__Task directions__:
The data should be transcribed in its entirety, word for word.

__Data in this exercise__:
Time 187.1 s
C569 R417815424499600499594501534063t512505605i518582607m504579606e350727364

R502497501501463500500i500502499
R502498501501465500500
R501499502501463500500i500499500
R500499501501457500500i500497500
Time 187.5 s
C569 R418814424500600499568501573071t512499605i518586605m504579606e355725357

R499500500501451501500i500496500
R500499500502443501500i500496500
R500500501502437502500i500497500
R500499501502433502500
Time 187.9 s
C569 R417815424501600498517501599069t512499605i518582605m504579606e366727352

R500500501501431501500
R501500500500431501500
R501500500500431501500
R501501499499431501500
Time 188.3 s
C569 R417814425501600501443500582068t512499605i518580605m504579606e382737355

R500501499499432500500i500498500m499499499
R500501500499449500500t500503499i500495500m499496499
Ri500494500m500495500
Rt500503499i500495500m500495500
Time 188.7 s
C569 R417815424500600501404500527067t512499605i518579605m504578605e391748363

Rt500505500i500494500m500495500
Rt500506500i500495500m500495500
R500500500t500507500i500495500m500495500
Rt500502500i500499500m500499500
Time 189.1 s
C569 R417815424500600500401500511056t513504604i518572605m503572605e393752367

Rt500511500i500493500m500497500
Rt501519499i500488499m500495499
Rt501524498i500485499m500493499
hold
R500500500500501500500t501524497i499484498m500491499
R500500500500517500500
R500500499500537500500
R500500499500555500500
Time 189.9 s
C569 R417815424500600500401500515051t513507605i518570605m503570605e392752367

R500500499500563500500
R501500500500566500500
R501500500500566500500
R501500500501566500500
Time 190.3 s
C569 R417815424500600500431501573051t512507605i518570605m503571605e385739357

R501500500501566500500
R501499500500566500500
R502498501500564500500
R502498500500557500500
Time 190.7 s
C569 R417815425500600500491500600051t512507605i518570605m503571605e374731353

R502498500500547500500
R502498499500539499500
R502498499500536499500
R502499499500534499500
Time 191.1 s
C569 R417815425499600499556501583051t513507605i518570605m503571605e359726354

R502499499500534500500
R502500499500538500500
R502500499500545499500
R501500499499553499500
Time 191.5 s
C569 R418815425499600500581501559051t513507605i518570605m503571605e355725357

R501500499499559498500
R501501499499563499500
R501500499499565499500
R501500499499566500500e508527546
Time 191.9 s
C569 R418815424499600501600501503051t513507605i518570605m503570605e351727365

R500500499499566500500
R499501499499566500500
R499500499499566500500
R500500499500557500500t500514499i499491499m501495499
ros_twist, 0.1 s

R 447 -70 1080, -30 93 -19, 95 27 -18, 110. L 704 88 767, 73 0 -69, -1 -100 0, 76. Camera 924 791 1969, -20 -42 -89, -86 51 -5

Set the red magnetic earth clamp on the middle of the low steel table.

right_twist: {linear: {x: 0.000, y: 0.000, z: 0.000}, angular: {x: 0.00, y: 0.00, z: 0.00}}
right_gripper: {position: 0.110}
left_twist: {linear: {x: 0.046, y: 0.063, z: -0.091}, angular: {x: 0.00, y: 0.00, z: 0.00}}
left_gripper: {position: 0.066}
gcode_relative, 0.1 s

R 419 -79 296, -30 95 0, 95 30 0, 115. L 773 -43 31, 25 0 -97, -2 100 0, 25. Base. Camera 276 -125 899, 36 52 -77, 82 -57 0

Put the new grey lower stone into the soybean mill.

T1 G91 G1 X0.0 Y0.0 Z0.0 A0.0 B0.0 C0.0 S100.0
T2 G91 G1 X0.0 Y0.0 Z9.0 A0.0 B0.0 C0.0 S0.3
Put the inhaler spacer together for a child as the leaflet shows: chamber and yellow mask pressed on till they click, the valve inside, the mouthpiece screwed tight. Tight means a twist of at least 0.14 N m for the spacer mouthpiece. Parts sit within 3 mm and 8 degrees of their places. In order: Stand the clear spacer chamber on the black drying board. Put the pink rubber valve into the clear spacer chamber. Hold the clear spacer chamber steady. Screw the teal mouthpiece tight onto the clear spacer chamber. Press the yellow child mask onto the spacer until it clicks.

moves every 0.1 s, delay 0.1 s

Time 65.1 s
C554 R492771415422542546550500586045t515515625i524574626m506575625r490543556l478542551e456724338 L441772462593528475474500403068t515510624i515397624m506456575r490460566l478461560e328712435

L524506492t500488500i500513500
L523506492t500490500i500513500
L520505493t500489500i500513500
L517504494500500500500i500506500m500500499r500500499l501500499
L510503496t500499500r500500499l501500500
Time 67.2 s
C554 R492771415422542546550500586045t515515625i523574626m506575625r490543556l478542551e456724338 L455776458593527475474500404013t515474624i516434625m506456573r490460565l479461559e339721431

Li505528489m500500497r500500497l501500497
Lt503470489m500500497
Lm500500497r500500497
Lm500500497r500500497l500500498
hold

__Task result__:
Time 187.1 s
C569 R417815424499600499594501534063t512505605i518582607m504579606e350727364

R502497501501463500500i500502499
R502498501501465500500
R501499502501463500500i500499500
R500499501501457500500i500497500
Time 187.5 s
C569 R418814424500600499568501573071t512499605i518586605m504579606e355725357

R499500500501451501500i500496500
R500499500502443501500i500496500
R500500501502437502500i500497500
R500499501502433502500
Time 187.9 s
C569 R417815424501600498517501599069t512499605i518582605m504579606e366727352

R500500501501431501500
R501500500500431501500
R501500500500431501500
R501501499499431501500
Time 188.3 s
C569 R417814425501600501443500582068t512499605i518580605m504579606e382737355

R500501499499432500500i500498500m499499499
R500501500499449500500t500503499i500495500m499496499
Ri500494500m500495500
Rt500503499i500495500m500495500
Time 188.7 s
C569 R417815424500600501404500527067t512499605i518579605m504578605e391748363

Rt500505500i500494500m500495500
Rt500506500i500495500m500495500
R500500500t500507500i500495500m500495500
Rt500502500i500499500m500499500
Time 189.1 s
C569 R417815424500600500401500511056t513504604i518572605m503572605e393752367

Rt500511500i500493500m500497500
Rt501519499i500488499m500495499
Rt501524498i500485499m500493499
hold
R500500500500501500500t501524497i499484498m500491499
R500500500500517500500
R500500499500537500500
R500500499500555500500
Time 189.9 s
C569 R417815424500600500401500515051t513507605i518570605m503570605e392752367

R500500499500563500500
R501500500500566500500
R501500500500566500500
R501500500501566500500
Time 190.3 s
C569 R417815424500600500431501573051t512507605i518570605m503571605e385739357

R501500500501566500500
R501499500500566500500
R502498501500564500500
R502498500500557500500
Time 190.7 s
C569 R417815425500600500491500600051t512507605i518570605m503571605e374731353

R502498500500547500500
R502498499500539499500
R502498499500536499500
R502499499500534499500
Time 191.1 s
C569 R417815425499600499556501583051t513507605i518570605m503571605e359726354

R502499499500534500500
R502500499500538500500
R502500499500545499500
R501500499499553499500
Time 191.5 s
C569 R418815425499600500581501559051t513507605i518570605m503571605e355725357

R501500499499559498500
R501501499499563499500
R501500499499565499500
R501500499499566500500e508527546
Time 191.9 s
C569 R418815424499600501600501503051t513507605i518570605m503570605e351727365

R500500499499566500500
R499501499499566500500
R499500499499566500500
R500500499500557500500t500514499i499491499m501495499
ros_twist, 0.1 s

R 447 -70 1080, -30 93 -19, 95 27 -18, 110. L 704 88 767, 73 0 -69, -1 -100 0, 76. Camera 924 791 1969, -20 -42 -89, -86 51 -5

Set the red magnetic earth clamp on the middle of the low steel table.

right_twist: {linear: {x: 0.000, y: 0.000, z: 0.000}, angular: {x: 0.00, y: 0.00, z: 0.00}}
right_gripper: {position: 0.110}
left_twist: {linear: {x: 0.046, y: 0.063, z: -0.091}, angular: {x: 0.00, y: 0.00, z: 0.00}}
left_gripper: {position: 0.066}
gcode_relative, 0.1 s

R 419 -79 296, -30 95 0, 95 30 0, 115. L 773 -43 31, 25 0 -97, -2 100 0, 25. Base. Camera 276 -125 899, 36 52 -77, 82 -57 0

Put the new grey lower stone into the soybean mill.

T1 G91 G1 X0.0 Y0.0 Z0.0 A0.0 B0.0 C0.0 S100.0
T2 G91 G1 X0.0 Y0.0 Z9.0 A0.0 B0.0 C0.0 S0.3
Put the inhaler spacer together for a child as the leaflet shows: chamber and yellow mask pressed on till they click, the valve inside, the mouthpiece screwed tight. Tight means a twist of at least 0.14 N m for the spacer mouthpiece. Parts sit within 3 mm and 8 degrees of their places. In order: Stand the clear spacer chamber on the black drying board. Put the pink rubber valve into the clear spacer chamber. Hold the clear spacer chamber steady. Screw the teal mouthpiece tight onto the clear spacer chamber. Press the yellow child mask onto the spacer until it clicks.

moves every 0.1 s, delay 0.1 s

Time 65.1 s
C554 R492771415422542546550500586045t515515625i524574626m506575625r490543556l478542551e456724338 L441772462593528475474500403068t515510624i515397624m506456575r490460566l478461560e328712435

L524506492t500488500i500513500
L523506492t500490500i500513500
L520505493t500489500i500513500
L517504494500500500500i500506500m500500499r500500499l501500499
L510503496t500499500r500500499l501500500
Time 67.2 s
C554 R492771415422542546550500586045t515515625i523574626m506575625r490543556l478542551e456724338 L455776458593527475474500404013t515474624i516434625m506456573r490460565l479461559e339721431

Li505528489m500500497r500500497l501500497
Lt503470489m500500497
Lm500500497r500500497
Lm500500497r500500497l500500498
hold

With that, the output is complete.